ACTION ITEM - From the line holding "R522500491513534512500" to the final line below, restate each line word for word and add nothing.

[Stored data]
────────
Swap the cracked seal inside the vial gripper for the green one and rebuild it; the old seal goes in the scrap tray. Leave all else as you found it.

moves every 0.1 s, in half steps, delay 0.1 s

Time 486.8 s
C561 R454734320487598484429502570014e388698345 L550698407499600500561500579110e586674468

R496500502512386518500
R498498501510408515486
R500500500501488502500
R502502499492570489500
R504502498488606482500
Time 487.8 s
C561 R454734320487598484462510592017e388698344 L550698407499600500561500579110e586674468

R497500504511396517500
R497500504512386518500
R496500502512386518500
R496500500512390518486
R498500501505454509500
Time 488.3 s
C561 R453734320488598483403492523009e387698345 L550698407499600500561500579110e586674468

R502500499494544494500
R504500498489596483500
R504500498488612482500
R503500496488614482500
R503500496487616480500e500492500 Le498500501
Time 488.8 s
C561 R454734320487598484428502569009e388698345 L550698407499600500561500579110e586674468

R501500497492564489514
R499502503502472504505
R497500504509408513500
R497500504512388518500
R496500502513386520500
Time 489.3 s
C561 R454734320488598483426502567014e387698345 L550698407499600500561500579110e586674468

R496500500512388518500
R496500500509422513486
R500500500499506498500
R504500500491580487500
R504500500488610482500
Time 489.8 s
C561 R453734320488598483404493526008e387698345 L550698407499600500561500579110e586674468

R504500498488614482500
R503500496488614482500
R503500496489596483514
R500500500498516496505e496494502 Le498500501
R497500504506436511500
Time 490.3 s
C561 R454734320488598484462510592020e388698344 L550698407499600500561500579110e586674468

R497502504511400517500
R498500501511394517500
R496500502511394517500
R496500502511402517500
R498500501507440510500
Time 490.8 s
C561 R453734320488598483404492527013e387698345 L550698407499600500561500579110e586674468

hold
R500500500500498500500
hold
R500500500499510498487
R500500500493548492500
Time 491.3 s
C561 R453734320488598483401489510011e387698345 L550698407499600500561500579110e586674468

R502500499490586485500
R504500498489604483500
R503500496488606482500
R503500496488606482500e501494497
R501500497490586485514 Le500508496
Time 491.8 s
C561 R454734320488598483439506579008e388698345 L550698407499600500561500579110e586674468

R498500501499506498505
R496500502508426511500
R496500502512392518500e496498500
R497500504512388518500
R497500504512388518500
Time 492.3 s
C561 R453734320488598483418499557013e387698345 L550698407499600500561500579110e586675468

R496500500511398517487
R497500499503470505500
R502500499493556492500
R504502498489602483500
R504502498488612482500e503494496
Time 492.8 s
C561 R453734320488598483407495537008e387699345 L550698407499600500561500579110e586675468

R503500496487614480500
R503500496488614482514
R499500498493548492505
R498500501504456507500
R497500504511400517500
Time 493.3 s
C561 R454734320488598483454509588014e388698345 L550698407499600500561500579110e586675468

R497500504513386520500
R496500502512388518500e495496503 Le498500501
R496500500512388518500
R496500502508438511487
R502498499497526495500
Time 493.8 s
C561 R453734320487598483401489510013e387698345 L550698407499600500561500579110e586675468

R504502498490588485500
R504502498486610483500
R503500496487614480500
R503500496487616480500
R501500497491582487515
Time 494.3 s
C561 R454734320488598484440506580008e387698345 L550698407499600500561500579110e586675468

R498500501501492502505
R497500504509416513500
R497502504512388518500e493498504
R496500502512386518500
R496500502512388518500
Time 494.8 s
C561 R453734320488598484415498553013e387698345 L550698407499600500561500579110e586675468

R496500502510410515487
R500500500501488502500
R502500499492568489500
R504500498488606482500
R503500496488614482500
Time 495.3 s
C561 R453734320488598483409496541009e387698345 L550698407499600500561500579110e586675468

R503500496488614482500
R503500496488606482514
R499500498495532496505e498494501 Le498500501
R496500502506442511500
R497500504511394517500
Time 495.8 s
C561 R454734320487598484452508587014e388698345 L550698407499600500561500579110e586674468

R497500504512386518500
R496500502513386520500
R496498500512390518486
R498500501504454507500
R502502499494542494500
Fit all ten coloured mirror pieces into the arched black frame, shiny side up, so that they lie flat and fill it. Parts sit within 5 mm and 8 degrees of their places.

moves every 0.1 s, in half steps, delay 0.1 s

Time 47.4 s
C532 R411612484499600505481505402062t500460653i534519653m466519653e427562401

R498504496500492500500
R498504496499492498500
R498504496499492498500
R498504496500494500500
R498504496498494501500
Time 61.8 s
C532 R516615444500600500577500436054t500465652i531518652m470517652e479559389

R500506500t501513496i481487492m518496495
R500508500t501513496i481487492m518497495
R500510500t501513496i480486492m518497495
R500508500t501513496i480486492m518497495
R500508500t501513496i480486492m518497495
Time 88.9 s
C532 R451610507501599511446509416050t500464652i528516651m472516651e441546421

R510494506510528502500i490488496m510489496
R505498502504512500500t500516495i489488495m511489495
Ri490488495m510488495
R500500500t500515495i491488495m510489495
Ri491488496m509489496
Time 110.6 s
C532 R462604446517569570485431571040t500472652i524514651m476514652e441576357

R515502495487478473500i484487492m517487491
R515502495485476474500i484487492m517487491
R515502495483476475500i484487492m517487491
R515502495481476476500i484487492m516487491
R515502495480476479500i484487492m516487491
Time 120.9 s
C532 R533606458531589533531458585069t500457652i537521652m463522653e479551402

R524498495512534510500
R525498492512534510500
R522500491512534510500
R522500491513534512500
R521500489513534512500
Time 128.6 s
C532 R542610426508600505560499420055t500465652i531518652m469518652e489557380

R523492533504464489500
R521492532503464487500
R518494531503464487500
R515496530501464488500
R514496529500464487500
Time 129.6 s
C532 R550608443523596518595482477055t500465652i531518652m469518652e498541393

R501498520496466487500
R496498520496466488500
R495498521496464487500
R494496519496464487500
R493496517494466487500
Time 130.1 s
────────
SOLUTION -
R522500491513534512500
R521500489513534512500
Time 128.6 s
C532 R542610426508600505560499420055t500465652i531518652m469518652e489557380

R523492533504464489500
R521492532503464487500
R518494531503464487500
R515496530501464488500
R514496529500464487500
Time 129.6 s
C532 R550608443523596518595482477055t500465652i531518652m469518652e498541393

R501498520496466487500
R496498520496466488500
R495498521496464487500
R494496519496464487500
R493496517494466487500
Time 130.1 s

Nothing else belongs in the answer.